Sans cacher un certain attrait pour le paranormal, la folie, la délinquance et toute forme de marginalité ou d’excès, Gunzig aime y opposer leur prétendu contraire et ainsi relativiser les différences, réduire les écarts. « Tout compte fait, dit-il, on est toujours le monstre d’un autre ». L’essentiel en littérature, c’est l’effet de réel, l’efficacité du texte. D’ailleurs, le lecteur, professionnel ou profane, jeune ou vieux, critique ou désinvolte (indifférent ?) ne s’y trompe pas.
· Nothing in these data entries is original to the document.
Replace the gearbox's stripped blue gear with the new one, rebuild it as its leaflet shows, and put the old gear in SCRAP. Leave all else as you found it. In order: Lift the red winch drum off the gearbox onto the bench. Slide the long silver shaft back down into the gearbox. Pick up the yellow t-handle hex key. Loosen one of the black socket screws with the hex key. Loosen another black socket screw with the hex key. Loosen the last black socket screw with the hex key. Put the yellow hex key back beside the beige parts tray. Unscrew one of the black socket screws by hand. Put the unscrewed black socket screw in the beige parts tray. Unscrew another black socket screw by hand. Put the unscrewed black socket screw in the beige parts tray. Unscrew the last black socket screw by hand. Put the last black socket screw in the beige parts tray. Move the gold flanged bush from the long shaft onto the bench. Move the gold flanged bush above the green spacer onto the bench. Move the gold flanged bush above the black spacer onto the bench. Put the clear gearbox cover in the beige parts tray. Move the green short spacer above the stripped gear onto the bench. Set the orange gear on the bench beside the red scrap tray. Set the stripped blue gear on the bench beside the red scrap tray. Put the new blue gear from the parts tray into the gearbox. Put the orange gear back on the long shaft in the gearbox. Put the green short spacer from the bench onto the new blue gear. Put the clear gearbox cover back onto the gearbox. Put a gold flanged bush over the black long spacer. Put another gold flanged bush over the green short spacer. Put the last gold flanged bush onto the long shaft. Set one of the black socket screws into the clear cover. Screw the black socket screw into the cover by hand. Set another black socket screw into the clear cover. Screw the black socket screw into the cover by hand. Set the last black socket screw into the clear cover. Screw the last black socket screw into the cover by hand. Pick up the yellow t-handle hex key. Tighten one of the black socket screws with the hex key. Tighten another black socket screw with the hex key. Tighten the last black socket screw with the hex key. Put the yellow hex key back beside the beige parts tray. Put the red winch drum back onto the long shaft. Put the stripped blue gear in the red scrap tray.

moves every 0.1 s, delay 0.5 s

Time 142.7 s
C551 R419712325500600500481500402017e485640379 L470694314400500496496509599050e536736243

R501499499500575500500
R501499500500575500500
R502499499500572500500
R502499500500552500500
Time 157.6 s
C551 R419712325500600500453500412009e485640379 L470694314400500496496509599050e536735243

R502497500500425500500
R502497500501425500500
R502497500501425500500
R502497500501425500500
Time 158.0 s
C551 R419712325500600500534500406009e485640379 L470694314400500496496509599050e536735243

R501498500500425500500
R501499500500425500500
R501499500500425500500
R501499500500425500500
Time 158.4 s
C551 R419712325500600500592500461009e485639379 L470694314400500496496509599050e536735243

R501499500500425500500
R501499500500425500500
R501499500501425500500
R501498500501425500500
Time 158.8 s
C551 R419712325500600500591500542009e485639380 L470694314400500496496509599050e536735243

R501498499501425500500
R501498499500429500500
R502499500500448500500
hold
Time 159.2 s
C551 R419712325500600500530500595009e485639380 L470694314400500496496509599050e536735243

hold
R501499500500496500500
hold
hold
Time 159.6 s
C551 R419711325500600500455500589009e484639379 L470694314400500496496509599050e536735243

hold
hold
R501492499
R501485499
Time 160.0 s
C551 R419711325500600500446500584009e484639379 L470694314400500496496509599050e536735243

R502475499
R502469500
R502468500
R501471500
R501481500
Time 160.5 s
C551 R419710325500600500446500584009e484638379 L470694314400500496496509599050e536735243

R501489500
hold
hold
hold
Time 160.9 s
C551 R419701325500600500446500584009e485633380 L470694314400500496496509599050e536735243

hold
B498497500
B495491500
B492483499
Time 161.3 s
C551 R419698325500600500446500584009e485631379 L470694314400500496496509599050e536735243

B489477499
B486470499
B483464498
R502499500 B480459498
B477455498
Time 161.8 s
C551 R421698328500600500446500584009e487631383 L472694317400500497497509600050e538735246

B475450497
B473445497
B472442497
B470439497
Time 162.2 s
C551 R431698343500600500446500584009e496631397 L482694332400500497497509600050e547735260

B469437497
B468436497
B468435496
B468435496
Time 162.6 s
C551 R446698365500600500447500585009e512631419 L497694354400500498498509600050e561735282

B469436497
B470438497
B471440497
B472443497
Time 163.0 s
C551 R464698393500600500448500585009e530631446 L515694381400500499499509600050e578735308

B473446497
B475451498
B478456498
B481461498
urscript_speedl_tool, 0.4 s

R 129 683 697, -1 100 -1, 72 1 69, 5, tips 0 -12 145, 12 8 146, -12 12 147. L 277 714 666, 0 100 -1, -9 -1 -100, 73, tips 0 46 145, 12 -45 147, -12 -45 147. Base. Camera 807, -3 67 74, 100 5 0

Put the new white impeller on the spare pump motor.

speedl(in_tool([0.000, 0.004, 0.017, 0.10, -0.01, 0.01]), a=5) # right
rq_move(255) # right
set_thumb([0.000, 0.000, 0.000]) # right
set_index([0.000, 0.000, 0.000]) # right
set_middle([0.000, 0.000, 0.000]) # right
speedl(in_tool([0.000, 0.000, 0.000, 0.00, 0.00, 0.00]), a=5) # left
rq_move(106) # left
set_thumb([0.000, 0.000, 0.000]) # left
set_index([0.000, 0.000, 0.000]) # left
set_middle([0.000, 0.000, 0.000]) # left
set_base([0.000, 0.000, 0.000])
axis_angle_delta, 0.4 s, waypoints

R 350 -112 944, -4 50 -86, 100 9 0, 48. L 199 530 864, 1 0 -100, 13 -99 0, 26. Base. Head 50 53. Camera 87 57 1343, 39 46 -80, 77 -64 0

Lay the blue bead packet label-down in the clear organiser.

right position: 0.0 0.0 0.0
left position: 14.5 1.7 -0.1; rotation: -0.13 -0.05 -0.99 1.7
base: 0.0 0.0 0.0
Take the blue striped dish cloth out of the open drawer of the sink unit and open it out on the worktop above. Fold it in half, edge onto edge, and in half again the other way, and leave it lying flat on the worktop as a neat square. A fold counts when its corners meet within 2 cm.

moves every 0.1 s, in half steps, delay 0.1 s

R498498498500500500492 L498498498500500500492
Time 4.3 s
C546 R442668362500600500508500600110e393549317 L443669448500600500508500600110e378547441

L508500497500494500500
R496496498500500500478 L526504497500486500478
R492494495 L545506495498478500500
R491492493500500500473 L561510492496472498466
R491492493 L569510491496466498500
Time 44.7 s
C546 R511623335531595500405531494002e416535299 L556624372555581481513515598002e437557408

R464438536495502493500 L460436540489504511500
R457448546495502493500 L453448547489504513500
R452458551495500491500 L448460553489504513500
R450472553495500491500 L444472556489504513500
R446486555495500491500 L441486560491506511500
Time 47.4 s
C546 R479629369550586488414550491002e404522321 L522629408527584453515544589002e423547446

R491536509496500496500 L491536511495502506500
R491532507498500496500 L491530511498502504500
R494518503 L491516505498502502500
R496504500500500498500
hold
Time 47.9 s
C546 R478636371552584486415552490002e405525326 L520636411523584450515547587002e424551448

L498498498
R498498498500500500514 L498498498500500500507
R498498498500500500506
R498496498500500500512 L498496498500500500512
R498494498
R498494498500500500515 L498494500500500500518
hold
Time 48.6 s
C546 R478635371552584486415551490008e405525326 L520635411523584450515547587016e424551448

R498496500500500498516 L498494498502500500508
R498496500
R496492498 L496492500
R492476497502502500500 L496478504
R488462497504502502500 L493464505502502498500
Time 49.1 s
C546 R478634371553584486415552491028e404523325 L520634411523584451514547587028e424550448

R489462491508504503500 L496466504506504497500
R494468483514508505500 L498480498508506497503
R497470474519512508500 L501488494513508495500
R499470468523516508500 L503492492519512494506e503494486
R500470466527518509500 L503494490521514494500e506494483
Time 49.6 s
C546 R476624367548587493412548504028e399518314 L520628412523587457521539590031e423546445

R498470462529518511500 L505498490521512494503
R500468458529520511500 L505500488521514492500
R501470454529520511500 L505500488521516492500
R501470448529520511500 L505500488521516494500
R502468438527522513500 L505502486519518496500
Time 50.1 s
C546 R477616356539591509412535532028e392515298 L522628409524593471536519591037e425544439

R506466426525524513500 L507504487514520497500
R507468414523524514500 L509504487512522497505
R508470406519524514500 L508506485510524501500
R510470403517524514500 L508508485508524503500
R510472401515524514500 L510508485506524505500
Pour intellectuelle qu’elle soit, cette mise à distance du réel par l’humour reste accessible à tous parce que Gunzig s’exprime simplement. À l’écart des artifices d’une esthétique forcenée ou gratuite. S’il plie volontiers son écriture aux contraintes, c’est précisément pour la retenue que celles-ci imposent et pour dépouiller la tentation du sérieux. Opposé également à la hiérarchie sans fondement, l’auteur du Plus petit zoo du monde pratique une forme de subversion contrôlée, respectant sans préciosité les lois qui régissent la langue, il se méfie des tous d’acrobatie linguistique ou rhétorique.

Écrivain belge de langue française, Thomas Gunzig est édité des deux côtés de la frontière, en France et en Belgique. Là encore, il ne respecte aucune hiérarchie obligée. Au contraire de l’antienne voulant qu’il vaut mieux être le énième en France que le premier dans ses provinces, il pense qu’il est préférable d’être bien édité chez soi que mal à Paris. Au demeurant son parcours éditorial de part et d’autre lui donne toute satisfaction. Il se sent très bien à Arles, Au diable vauvert, et apprécie également que ses nouvelles ou romans soient publiées chez Labor et qu’ils l’aient été aussi au Grand miroir. La vraie légitimité de la littérature, c’est la réception qui la lui confère. Lecteur ou auditeur, puisque Gunzig écrit aussi des fictions pour Radio France, spectateur aujourd’hui, puisque ses textes sont adaptés au théâtre, c’est à tous ceux-là qu’il s’adresse. Et beaucoup d’autres encore, maintenant que son œuvre est traduite en allemand, en anglais, en espagnol, en italien et en tchèque.

Jeannine Paque

 

Mort d’un parfait bilingue au théâtre Varia

Adapté et mis en scène par Benoit Verhaert, le texte de Thomas Gunzig sonne étonnamment bien au théâtre et la visibilité de son action est aisée. Egalement éloignée du vertige déclamatoire et de l’excès de dramaturgie qui affligent tant d’adaptations de beaux textes poétiques ou romanesques qu’on sollicite en tous sens pour les porter à la scène, la version qu’a présentée le théâtre Varia correspond parfaitement au récit de Gunzig. Pour tout décor, un fond brillant et mobile, plastique dans tous les sens ; pour tout accessoire, le lit d’hôpital sur lequel repose le héros. C’est le lieu d’où partent toutes les réminiscences de l’intéressé et vers lequel elles remontent du passé pour se polariser et s’enchainer à son présent. Autour du protagoniste agité autant par ses pensées que par les soubresauts bien concrets du souvenir, trois comédiens jouent tous les autres rôles en virtuoses et réconcilieraient avec le théâtre les plus blasés ou les plus rétifs.

Habilement découpé selon un va-et-vient ostensible entre la réflexion intime du patient couché et la reconstitution des aventures qu’il a traversées, le texte du roman  ne souffre pas de la réduction car les passages les plus marquants sont mis en relief. Favorisé par ces alternances, le public suit totalement et se moule gtrangement suivant le dessein de l’auteur. Il va de surprise en sourires. Il rit, beaucoup au départ, quoique un peu nerveusement, moins ensuite à mesure que la tension se transmet. « Ça » marche, et fort.